Young Innovative Firms, Investment-Cash Flow Sensitivities and Technological Misallocation
Documento de trabajo
Visión General
Visión General
Abstracto
Can a bad technological allocation generate financial friction? We built a theory model with verifiable implications, in which the poor distribution between Randamp;D and production The activity of the banks generates debt limitations. The investor offers the innovator a rent that is contingent on the success of your project in order to make you exercise a level of effort compatible with the incentives. However, this rent distorts the allocation of effort between activities.
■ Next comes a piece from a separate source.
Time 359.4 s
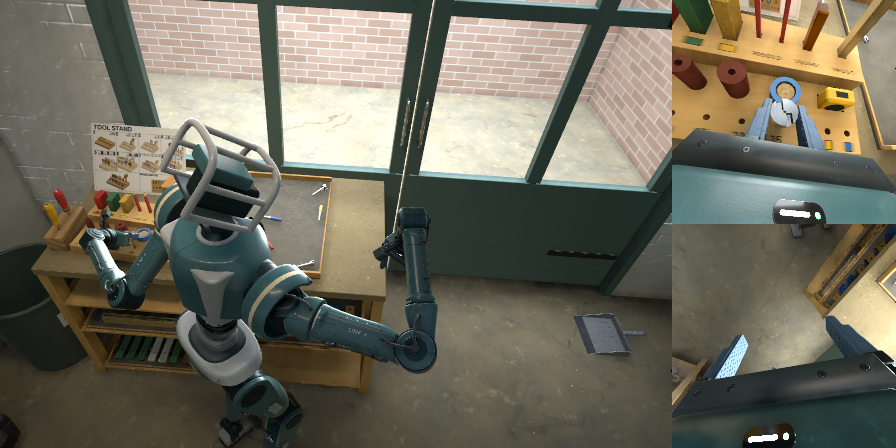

Specifically, it leads to a sub-optimal level of effort by driving a reallocation of resources from production to Randamp;D. Consequently, the investor may not to appropriate the surplus resulting from the innovation. This distortion increases the cost of external financing for companies that have a large volume of intangible assets. Using Compustat manufacturing company data in the United States between 1982 and 2007, we have show that cash flow sensitivity is positive and increasing in companies with a high level of Randamp;D intensities.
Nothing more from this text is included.